Broadcom designs chips; it doesn't manufacture them. Taiwan Semiconductor (TSMC) handles fabrication. This means Broadcom can scale AI revenue without the massive capital expenditure burden that's crushing Oracle's stock price.

The $40 Billion AI Revenue Target

On its September earnings call, CEO Hock Tan dropped a bombshell: Broadcom expects AI revenue to double to $40 billion in fiscal 2026. That's not Wall Street's projection—that's company guidance.

To put that in perspective: $40 billion would make Broadcom's AI business alone larger than AMD's entire revenue. It would represent one of the fastest-growing segments in semiconductor history.

The catalyst: a $10 billion AI order from a new "qualified customer," widely believed to be OpenAI or a major cloud provider building out dedicated AI infrastructure.

Valuation: The Elephant in the Room

Broadcom's stock has surged 74% in 2025, pushing the market capitalization near $1.8 trillion. At current prices around $390, the stock trades at:

  • Trailing P/E: 95.66x
  • Forward P/E: 42.73x
  • Five-year median P/E: 17x

Even after Oracle's crash, Broadcom's valuation remains stretched by historical standards. The company needs to deliver exceptional growth just to justify current prices—let alone drive further appreciation.

Bears argue that even bulletproof AI revenue growth can't support a 95x trailing multiple. Bulls counter that forward earnings—incorporating the $40 billion AI revenue guidance—make the valuation more reasonable.

Risks to the Bull Case

Despite its advantages, Broadcom faces real risks:

Customer concentration: A handful of hyperscalers represent the bulk of AI revenue.

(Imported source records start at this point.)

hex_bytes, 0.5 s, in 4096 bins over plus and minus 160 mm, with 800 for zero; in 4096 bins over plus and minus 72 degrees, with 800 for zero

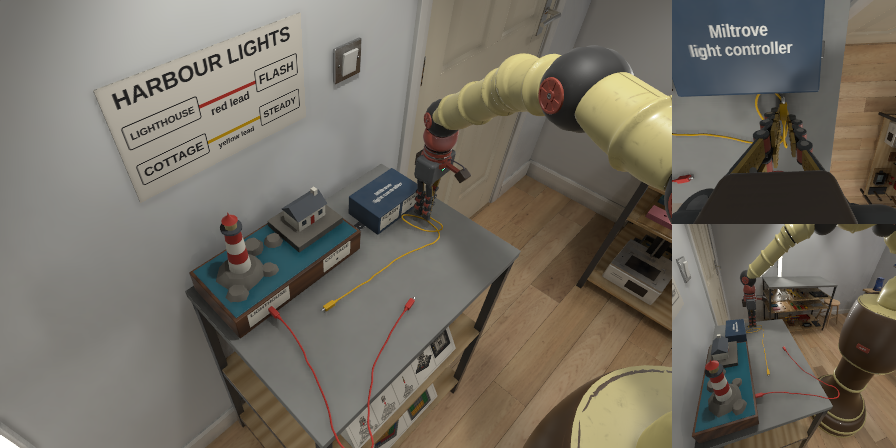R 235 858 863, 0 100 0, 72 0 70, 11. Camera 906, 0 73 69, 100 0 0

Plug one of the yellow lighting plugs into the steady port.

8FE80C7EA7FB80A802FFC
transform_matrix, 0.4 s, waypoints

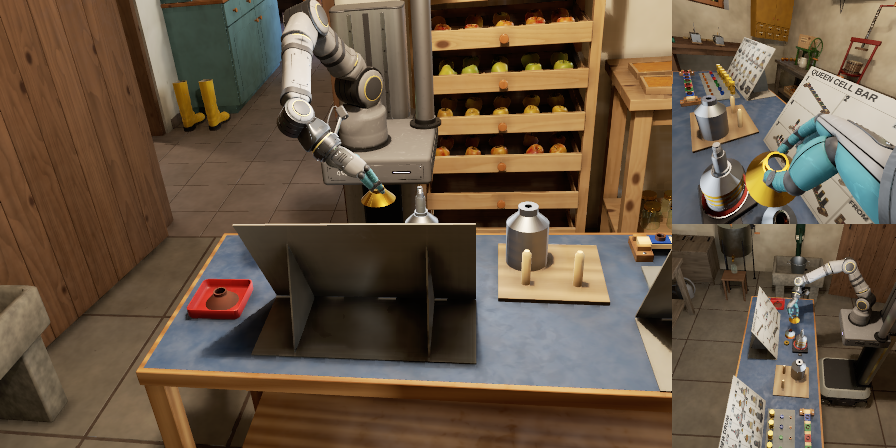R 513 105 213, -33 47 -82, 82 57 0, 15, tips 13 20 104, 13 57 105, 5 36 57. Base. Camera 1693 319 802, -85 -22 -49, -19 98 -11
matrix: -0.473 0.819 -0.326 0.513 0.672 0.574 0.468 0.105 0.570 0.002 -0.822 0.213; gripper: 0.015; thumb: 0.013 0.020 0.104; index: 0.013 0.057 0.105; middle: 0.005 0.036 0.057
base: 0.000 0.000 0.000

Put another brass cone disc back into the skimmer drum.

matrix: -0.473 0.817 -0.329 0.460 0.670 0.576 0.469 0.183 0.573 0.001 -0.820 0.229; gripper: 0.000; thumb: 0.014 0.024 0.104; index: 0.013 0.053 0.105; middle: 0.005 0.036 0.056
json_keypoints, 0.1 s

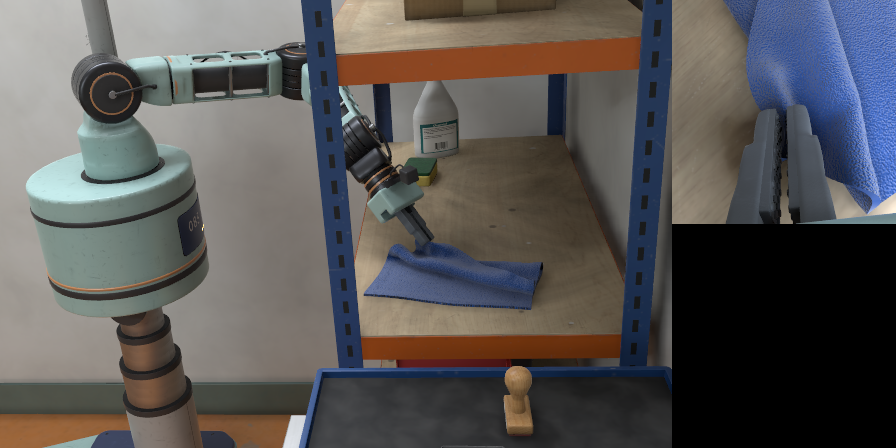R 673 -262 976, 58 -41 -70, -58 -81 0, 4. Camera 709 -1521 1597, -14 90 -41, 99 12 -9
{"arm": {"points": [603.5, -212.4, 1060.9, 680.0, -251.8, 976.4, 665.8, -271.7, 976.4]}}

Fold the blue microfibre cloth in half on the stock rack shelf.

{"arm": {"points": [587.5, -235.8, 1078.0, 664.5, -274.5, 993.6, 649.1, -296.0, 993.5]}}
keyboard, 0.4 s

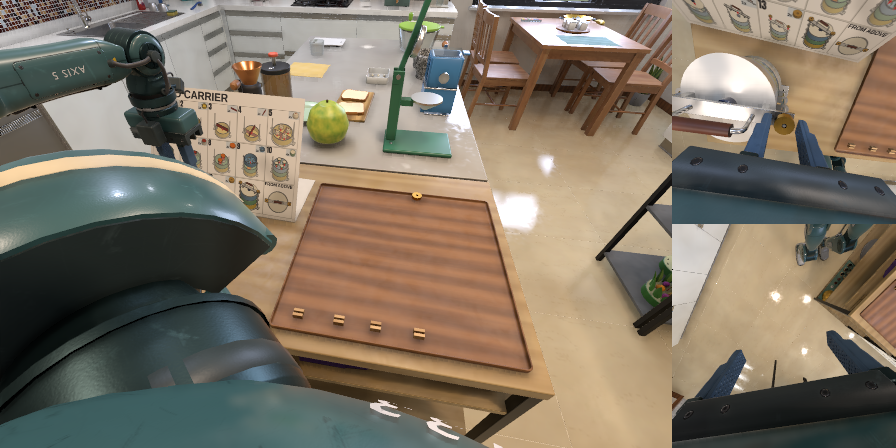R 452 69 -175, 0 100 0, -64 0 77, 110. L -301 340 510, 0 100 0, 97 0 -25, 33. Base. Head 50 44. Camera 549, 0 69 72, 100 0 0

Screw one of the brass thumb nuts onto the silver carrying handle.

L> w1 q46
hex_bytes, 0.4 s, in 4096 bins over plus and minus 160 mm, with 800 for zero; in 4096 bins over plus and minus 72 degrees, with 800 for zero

If Google or Amazon decide to design chips in-house (as Apple did), Broadcom loses a major customer with no replacement.

In-house competition: Analysts at Bank of America have flagged that Google's Alphabet is developing future generations of AI chips internally. Amazon has its Trainium chips. Customer defection is a legitimate concern.

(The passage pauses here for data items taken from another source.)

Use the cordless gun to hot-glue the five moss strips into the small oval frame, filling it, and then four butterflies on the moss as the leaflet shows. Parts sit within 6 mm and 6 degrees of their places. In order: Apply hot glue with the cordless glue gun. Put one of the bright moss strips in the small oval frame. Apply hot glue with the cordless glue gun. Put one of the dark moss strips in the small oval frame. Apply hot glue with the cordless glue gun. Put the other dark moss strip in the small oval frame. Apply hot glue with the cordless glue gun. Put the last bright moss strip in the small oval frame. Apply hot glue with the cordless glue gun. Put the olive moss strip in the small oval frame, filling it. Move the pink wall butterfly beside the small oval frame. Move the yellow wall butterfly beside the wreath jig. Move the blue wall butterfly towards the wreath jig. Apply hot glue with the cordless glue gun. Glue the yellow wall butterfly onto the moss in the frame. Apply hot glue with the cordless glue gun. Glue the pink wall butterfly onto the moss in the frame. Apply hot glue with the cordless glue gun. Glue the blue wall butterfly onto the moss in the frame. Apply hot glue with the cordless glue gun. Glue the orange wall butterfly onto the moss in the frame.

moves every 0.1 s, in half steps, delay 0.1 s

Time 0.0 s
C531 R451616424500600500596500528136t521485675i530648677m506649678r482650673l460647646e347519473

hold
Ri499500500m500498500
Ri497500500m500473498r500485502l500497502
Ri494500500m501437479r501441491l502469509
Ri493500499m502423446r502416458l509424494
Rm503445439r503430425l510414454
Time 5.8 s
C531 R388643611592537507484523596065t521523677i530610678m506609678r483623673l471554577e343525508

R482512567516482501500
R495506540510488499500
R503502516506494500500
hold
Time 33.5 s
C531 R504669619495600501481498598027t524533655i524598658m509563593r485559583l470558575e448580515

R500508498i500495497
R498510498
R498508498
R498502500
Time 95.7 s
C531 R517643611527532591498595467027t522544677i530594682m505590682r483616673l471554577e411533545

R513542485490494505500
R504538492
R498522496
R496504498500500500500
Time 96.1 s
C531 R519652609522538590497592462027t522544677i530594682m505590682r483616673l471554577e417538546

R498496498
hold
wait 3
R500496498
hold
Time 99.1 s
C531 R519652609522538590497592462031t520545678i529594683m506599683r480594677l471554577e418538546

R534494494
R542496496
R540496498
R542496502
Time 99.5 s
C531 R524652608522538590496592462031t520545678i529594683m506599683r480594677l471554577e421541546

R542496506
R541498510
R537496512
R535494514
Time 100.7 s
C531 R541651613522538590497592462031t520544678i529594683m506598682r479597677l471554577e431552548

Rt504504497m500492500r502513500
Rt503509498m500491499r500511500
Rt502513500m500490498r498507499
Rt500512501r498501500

Nvidia competition: Nvidia's GPUs remain the default choice for most AI workloads. Broadcom's custom silicon serves a niche—large enough to be lucrative, but not the whole market.

Cyclicality: Semiconductor demand is cyclical. If enterprise AI spending slows—as Oracle's results suggest it might—Broadcom's growth could decelerate rapidly.

What to Watch Tonight

When Broadcom reports after market close, focus on these metrics:

AI revenue growth rate: The 66% expected growth needs to continue or accelerate to support the $40 billion fiscal 2026 target.

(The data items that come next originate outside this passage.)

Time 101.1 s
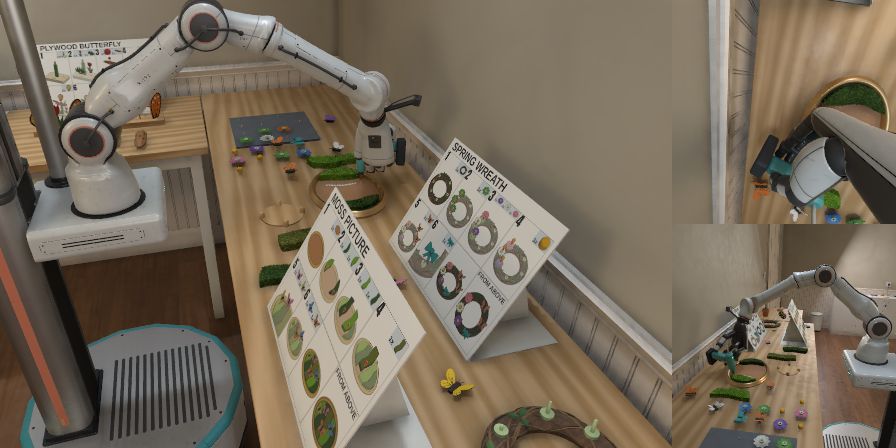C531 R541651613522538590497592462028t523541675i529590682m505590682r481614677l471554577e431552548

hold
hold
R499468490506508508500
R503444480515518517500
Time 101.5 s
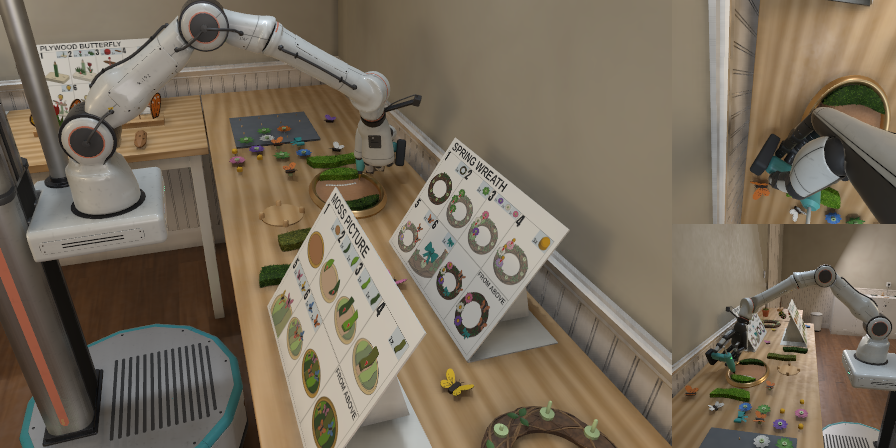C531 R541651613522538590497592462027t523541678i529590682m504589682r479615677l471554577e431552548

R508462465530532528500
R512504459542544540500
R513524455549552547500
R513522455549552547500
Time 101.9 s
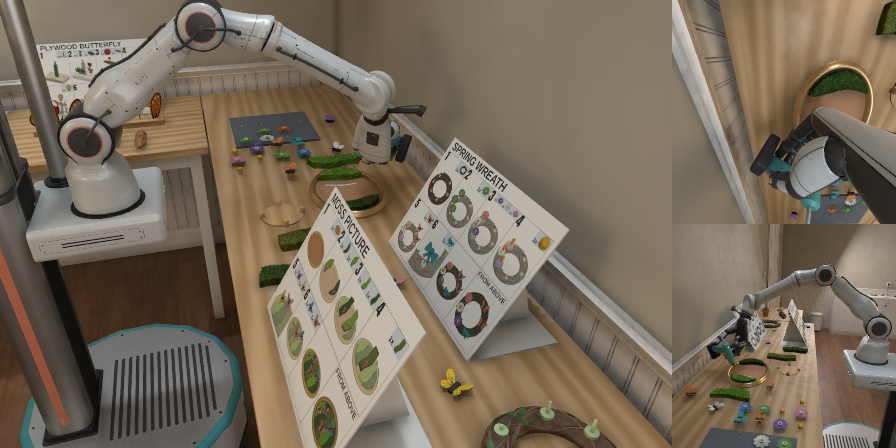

Fiscal 2026 guidance: Management's outlook for next year will set expectations. Any reduction in the $40 billion AI revenue target would be catastrophic for the stock.

Customer commentary: Details on the $10 billion order and pipeline visibility will indicate whether AI demand is sustainable.

Margin trajectory: AI chips carry premium margins. Expanding AI mix should improve profitability—watch for confirmation.

The Oracle-Broadcom Divergence

Today's market action illustrates a critical distinction in AI investing:

Infrastructure builders (Oracle): Spend massive capital hoping to attract AI workloads. Revenue depends on winning competitive cloud deals. Returns uncertain.

Component suppliers (Broadcom): Sell essential components to customers who have already committed to AI. Revenue depends on AI adoption broadly, not winning specific contracts. Returns more predictable.

Both can succeed if AI delivers on its promise. But Broadcom's model requires AI to work somewhere; Oracle's model requires AI to work specifically in Oracle's data centers.

That's a crucial difference when $50 billion is on the line.

The Bottom Line

Broadcom's earnings tonight will either validate or challenge the AI semiconductor thesis. After Oracle's crash, the market is nervous about AI spending returns. Broadcom has a chance to provide reassurance—or confirm that even the best-positioned AI plays face headwinds.

For investors, the Broadcom-Oracle contrast offers a framework: in the AI gold rush, selling picks and shovels (Broadcom's chips) may be safer than running a hotel for miners (Oracle's data centers).

But even the safest AI plays aren't immune to valuation risk. At 95x trailing earnings, Broadcom has limited room for disappointment. Tonight's report will reveal whether that premium is justified.